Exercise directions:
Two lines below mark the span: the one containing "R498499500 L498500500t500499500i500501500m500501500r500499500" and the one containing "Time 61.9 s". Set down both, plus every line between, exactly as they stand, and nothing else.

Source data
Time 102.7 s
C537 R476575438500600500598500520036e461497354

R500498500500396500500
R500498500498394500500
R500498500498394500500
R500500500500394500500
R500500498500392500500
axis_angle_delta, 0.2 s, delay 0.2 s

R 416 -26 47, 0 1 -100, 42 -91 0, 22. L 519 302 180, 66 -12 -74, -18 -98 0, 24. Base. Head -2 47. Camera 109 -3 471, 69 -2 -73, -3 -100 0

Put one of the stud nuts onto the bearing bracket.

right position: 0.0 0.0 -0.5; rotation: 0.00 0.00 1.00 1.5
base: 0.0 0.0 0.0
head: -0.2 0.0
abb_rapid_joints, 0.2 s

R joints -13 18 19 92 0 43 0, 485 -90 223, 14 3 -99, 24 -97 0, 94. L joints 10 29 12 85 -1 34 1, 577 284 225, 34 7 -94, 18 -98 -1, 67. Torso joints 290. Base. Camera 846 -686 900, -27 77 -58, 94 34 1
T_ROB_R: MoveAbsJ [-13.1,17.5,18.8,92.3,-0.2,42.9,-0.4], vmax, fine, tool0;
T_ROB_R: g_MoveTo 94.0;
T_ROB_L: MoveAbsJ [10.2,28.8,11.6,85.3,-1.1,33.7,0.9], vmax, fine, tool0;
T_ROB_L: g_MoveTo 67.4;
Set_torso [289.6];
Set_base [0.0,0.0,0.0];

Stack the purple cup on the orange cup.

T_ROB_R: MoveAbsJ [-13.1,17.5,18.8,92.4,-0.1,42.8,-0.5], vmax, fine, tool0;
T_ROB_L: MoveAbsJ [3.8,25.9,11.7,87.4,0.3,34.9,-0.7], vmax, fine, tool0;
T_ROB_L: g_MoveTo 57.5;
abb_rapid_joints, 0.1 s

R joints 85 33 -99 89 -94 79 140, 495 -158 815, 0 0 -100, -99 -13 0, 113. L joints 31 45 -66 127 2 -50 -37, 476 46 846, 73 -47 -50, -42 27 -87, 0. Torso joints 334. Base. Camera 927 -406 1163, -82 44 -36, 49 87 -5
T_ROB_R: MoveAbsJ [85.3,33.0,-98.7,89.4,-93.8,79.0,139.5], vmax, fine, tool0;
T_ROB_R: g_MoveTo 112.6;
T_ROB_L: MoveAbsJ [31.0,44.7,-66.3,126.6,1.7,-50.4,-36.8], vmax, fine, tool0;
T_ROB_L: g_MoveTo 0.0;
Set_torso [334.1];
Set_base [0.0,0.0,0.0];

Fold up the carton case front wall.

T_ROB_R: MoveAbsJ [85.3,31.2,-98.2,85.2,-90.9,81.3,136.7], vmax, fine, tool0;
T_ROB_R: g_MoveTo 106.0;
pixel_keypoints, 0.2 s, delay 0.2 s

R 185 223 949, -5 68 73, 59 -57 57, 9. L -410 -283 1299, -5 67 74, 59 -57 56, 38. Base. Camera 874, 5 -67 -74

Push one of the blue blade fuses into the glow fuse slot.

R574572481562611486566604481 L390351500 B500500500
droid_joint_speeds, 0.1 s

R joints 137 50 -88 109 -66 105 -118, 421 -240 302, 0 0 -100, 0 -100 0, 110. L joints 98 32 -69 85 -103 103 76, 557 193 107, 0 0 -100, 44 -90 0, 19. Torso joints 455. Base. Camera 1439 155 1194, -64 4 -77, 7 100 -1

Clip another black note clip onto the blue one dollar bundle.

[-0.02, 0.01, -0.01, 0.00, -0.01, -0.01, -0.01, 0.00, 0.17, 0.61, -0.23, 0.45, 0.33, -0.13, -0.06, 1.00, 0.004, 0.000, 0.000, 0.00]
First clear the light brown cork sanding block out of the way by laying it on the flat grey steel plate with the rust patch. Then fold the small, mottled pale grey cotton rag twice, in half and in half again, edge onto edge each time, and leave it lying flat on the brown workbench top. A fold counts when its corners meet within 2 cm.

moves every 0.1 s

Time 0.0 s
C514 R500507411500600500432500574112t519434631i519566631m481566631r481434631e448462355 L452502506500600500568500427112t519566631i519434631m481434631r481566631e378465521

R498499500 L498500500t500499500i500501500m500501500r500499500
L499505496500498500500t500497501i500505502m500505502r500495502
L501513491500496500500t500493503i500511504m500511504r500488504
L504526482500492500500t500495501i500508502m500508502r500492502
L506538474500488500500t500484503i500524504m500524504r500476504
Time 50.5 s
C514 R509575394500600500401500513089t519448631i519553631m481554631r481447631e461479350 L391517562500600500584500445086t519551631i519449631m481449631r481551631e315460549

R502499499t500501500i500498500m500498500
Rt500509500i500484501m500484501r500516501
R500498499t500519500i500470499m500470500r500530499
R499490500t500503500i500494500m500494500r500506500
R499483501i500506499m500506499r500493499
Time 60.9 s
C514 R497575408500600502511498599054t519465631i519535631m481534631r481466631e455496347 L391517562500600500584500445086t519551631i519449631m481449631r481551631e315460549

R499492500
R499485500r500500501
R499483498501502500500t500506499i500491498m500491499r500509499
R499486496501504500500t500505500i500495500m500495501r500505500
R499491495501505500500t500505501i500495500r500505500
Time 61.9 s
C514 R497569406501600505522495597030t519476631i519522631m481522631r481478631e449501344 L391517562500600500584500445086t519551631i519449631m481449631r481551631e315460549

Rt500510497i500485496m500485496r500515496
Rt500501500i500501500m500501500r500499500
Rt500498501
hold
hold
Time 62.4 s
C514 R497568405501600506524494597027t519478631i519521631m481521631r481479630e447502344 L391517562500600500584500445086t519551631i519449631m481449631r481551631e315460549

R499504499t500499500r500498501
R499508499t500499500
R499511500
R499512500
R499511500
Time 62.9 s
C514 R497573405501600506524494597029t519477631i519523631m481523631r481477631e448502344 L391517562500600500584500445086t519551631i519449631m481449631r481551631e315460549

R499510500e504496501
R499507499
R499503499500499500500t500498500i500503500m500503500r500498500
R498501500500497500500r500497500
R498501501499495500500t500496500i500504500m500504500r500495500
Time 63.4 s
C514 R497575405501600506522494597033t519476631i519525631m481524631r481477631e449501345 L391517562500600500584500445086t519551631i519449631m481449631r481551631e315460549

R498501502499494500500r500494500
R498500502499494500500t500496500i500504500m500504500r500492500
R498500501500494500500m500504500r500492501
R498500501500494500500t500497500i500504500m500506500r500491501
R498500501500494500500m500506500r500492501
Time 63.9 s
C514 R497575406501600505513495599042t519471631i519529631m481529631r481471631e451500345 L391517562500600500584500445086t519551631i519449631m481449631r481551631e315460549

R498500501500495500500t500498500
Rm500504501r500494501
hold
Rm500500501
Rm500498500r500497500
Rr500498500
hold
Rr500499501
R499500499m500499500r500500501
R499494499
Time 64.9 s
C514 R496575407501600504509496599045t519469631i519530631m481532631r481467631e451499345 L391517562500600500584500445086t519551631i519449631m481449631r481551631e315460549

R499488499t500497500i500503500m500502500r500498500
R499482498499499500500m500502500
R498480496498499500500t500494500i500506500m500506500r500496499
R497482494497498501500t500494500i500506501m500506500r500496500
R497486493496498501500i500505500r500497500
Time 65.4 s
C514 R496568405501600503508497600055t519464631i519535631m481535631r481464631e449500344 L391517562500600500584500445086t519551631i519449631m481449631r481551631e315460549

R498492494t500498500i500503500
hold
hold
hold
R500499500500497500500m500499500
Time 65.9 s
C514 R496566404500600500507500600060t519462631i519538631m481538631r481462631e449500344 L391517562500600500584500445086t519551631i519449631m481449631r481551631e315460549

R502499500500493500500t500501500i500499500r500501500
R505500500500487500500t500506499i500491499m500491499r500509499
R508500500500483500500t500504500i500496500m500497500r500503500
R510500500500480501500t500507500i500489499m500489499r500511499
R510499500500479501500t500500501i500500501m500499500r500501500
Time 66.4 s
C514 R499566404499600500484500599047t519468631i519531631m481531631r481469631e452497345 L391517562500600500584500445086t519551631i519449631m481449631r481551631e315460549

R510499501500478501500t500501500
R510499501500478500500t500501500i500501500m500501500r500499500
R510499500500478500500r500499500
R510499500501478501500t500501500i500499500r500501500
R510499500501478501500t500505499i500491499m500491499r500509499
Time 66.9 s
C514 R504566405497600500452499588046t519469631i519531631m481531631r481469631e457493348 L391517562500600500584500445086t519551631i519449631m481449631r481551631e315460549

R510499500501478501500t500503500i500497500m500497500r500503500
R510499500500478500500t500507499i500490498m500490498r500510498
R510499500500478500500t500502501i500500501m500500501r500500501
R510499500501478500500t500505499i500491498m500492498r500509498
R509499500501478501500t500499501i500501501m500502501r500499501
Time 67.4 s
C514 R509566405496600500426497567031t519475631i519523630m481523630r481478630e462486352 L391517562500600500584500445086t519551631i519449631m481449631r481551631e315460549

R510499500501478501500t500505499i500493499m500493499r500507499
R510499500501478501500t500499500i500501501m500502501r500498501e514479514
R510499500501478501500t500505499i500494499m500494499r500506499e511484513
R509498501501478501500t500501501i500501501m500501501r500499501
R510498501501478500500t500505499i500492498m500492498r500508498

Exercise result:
R498499500 L498500500t500499500i500501500m500501500r500499500
L499505496500498500500t500497501i500505502m500505502r500495502
L501513491500496500500t500493503i500511504m500511504r500488504
L504526482500492500500t500495501i500508502m500508502r500492502
L506538474500488500500t500484503i500524504m500524504r500476504
Time 50.5 s
C514 R509575394500600500401500513089t519448631i519553631m481554631r481447631e461479350 L391517562500600500584500445086t519551631i519449631m481449631r481551631e315460549

R502499499t500501500i500498500m500498500
Rt500509500i500484501m500484501r500516501
R500498499t500519500i500470499m500470500r500530499
R499490500t500503500i500494500m500494500r500506500
R499483501i500506499m500506499r500493499
Time 60.9 s
C514 R497575408500600502511498599054t519465631i519535631m481534631r481466631e455496347 L391517562500600500584500445086t519551631i519449631m481449631r481551631e315460549

R499492500
R499485500r500500501
R499483498501502500500t500506499i500491498m500491499r500509499
R499486496501504500500t500505500i500495500m500495501r500505500
R499491495501505500500t500505501i500495500r500505500
Time 61.9 s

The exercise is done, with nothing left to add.